As founder of the Economist Development Report, he served as its Editor
from 1983 to 1986 after working as a political correspondent with the
Economist magazine from 1977 to 1979.
A British citizen,
Mr. Malloch Brown received an Honours Degree in History from Magdalene
College, Cambridge University, and a Master’s Degree in Political
Science from the University of Michigan. He is married and has four
children.
Mary
E. McClymont, President and CEO, Interaction
Mary McClymont is the President and Chief Executive Officer of InterAction,
the largest alliance of U.S.-based international development and humanitarian
nongovernmental organizations.

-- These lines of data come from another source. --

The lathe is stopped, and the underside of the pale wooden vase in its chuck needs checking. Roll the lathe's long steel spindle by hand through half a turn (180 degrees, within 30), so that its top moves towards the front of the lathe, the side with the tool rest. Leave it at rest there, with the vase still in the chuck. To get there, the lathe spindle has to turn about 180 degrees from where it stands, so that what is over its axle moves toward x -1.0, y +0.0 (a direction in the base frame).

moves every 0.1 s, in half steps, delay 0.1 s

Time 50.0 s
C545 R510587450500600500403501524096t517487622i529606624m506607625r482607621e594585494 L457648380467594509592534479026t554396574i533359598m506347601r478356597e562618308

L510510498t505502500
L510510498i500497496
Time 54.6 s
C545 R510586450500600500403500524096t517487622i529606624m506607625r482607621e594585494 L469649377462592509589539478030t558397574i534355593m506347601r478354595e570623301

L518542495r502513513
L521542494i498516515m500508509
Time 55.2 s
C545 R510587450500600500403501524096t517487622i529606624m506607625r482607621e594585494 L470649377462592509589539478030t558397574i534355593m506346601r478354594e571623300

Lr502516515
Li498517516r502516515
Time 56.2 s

Previously, she served at the Ford Foundation,
as Senior Director of the Peace and Social Justice Program, and as Acting
Director, Deputy Director, and Program Officer in the Rights and Social
Justice Program.
She also was
the National Director for Legalization of the Migration and Refugee
Services, U.S. Catholic Conference; Senior Staff Counsel, the National
Prison Project of the American Civil Liberties Union; Trial Attorney,
Civil Rights Division, U.S. Department of Justice; and Assistant Director
for Corrections, National Street Law Institute, Georgetown University
Law Center.
She has an LL.M.
in International Legal Studies from the American University Washington
College of Law; and a J.D. from Georgetown University Law Center.